Referring to FIG. 3, a 3D content generation system 300 is depicted comprising a plurality of digital content generation devices 301, with each content generation device 301a . . . 301n being configured to acquire and generate digital media assets corresponding to a real world scene, such as, for example, one of: a concert, a theatrical production, an in-person meeting etc. Each content generation device 301a . . . 301n is configured to acquire and generate digital assets based on video and/or audio generated from the real world scene. At least one of the content generation devices 301 is a master content generation device 301a, such as 3D video capture device configured to obtain and generate 3D video and audio data for a master 3D digital asset 304a. Such a 3D video capture device typically comprises a plurality of individual video acquisition devices directed at different positions in the real world scene along with associated audio capture, with the resulting video from each acquisition device being stitched together digitally by the 3D video capture device or associated processing device to generate the master 3D digital asset 304a comprising 360 video and audio data of the scene. The 3D video capture device is configured to obtain its 3D video and audio data from a fixed or moving physical location within the real world scene.

Each of the remaining plurality of content generation devices 301b . . . 301n may be an auxiliary content generation device each configured to generate auxiliary digital media assets of video and audio, and may each comprise one or more of: a further 3D video capture device, a 2D video capture device, an audio capture device. The 3D/2D video capture devices are configured additionally to generate audio data alongside the video data. The audio capture device is configured to generate just audio data. Each auxiliary content generation device is configured to generate its auxiliary digital asset from a fixed or moving auxiliary physical location within the real world scene.

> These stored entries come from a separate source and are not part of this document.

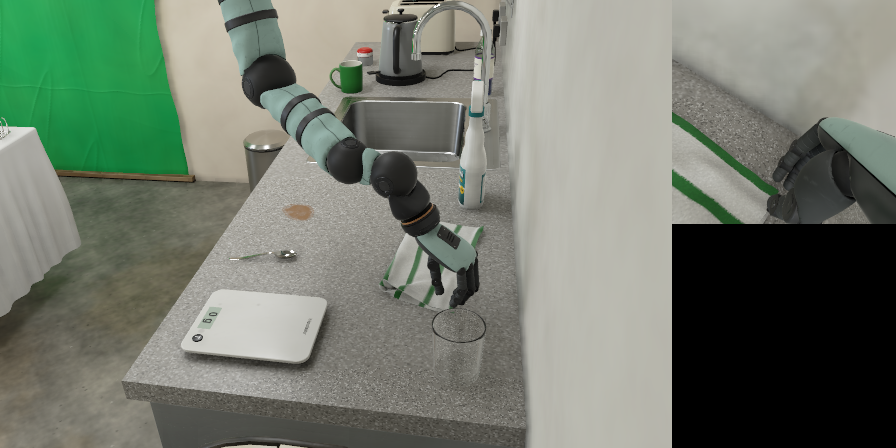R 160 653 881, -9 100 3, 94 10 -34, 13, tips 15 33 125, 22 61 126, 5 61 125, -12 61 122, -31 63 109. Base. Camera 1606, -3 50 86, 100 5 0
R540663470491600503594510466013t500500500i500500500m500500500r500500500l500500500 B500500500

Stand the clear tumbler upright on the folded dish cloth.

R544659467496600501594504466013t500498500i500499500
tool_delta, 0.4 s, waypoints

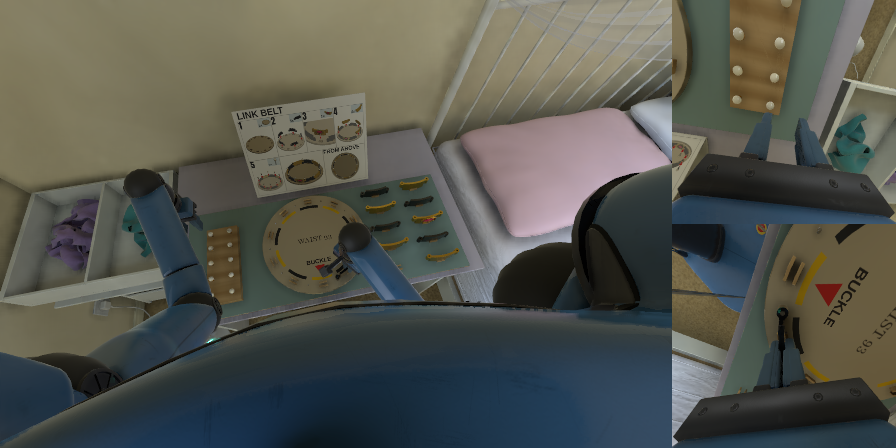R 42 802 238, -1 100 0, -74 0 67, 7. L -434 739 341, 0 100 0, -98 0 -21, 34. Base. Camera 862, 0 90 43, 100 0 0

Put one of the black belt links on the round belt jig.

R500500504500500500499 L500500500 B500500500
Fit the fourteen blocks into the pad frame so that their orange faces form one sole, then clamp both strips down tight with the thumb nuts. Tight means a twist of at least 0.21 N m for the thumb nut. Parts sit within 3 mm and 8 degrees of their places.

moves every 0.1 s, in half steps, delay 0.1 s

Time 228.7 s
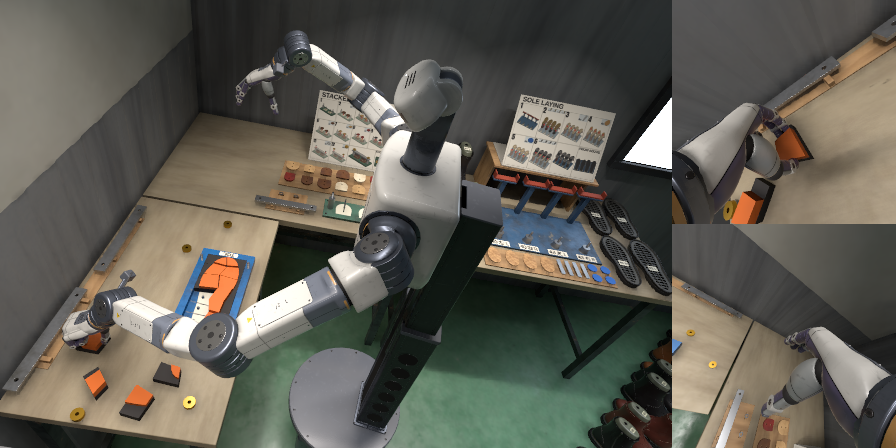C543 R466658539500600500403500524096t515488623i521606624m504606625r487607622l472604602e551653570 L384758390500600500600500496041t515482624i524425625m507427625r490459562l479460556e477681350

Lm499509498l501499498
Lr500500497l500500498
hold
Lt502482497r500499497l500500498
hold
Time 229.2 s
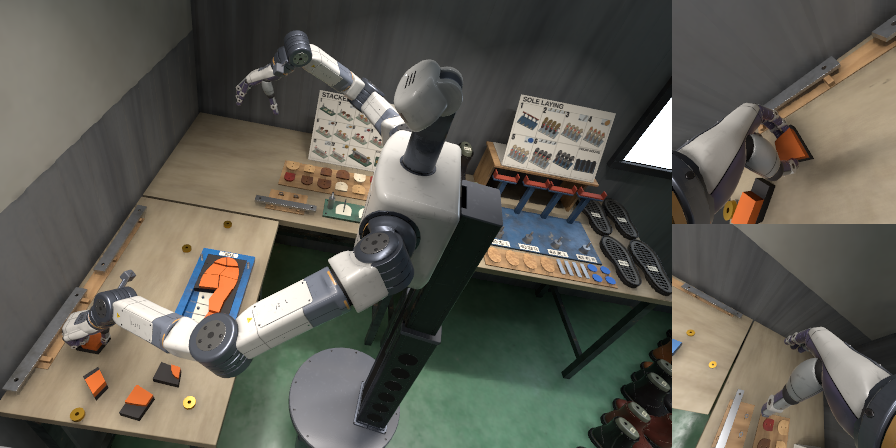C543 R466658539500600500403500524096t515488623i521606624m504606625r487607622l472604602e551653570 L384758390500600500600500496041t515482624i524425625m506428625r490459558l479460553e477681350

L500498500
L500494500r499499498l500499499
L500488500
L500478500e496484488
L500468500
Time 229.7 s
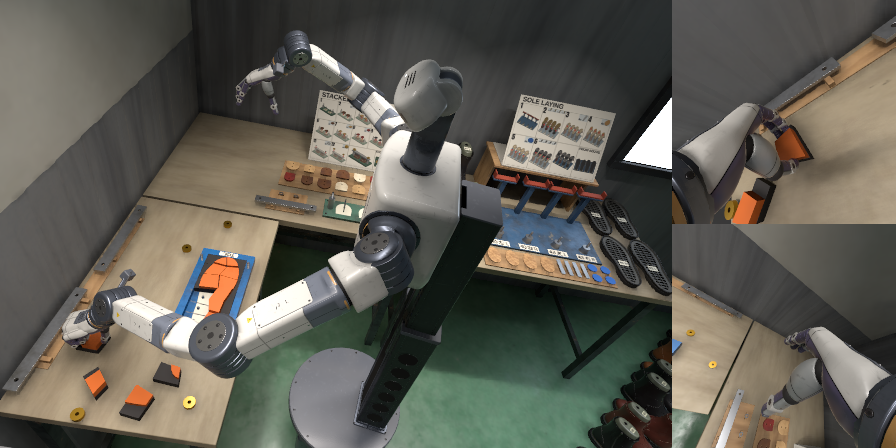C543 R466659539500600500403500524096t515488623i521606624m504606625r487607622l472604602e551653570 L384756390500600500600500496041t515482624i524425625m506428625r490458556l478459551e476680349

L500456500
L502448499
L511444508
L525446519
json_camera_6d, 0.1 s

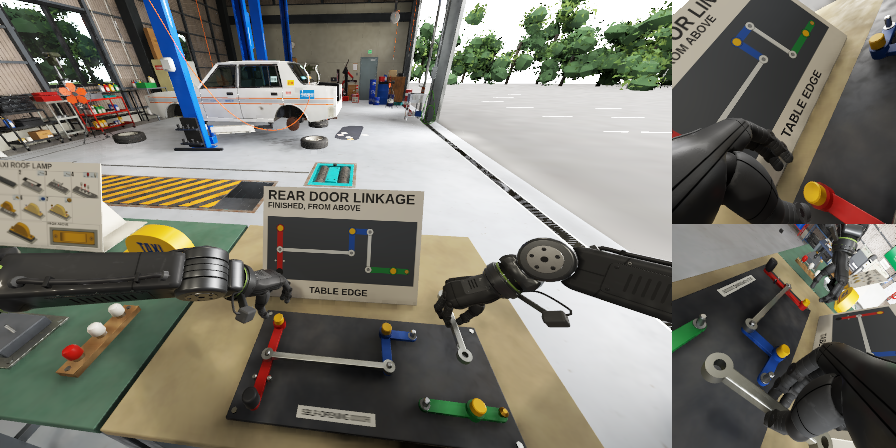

The digital media assets thus generated by the content generation devices 301 comprise at least one master 3D digital asset 304a comprising 360 video and audio data of the real world scene, and one or more auxiliary digital assets 304b . . . 304n comprising 3D, 2D and/or audio data of the real world scene. The master 3D digital asset 304a and one or more auxiliary digital assets 304b . . . 304n thus acquired are transmitted to the media server 104 and stored therein as digital asset files. Storage in the media server 104 of each digital asset can take place in real time, e.g. during capture, or can take place after acquisition, possibly even after a significant delay. For example, a user of an auxiliary content generation device may upload the auxiliary digital asset of the scene during capture, or after some time, for example many days after acquisition. Each digital asset 304 stored in the media server 104 comprises or has associated metadata identifying the real world scene or event captured, along with the time and, optionally physical location data of the content generation device 301 within the real world scene during capture of the asset. The physical location data may be assigned automatically, for example based on an automatic location determination device within the content generation device, or may be assigned later by the user upon upload to the media server 104.

The times of capture of the master 3D digital asset 304a and auxiliary digital assets 304b . . . 304n of the scene may overlap at least in part, but typically the auxiliary digital assets 304b . . . 304n would be timed such that they have been acquired wholly within the capture period of the master 3D digital asset 304a. The start time of each auxiliary digital asset may vary, and since the auxiliary content generation devices 301b . . . 301n are independent of each other (possibly acquired completely independently via different users of each auxiliary generation device), there is typically no synchronous time stamp available across each digital asset in relation to when it was acquired with respect to one or more of the other digital assets. In particular, there is no information available concerning the start time of each auxiliary digital asset with respect to a playback time of the master 3D digital asset 304a. In prior art systems, the time synchronisation data between digital assets is assigned by a 360 content editor who manually reviews each digital asset within a content editor and places each asset on a common timeline for all acquired digital assets for the real world scene.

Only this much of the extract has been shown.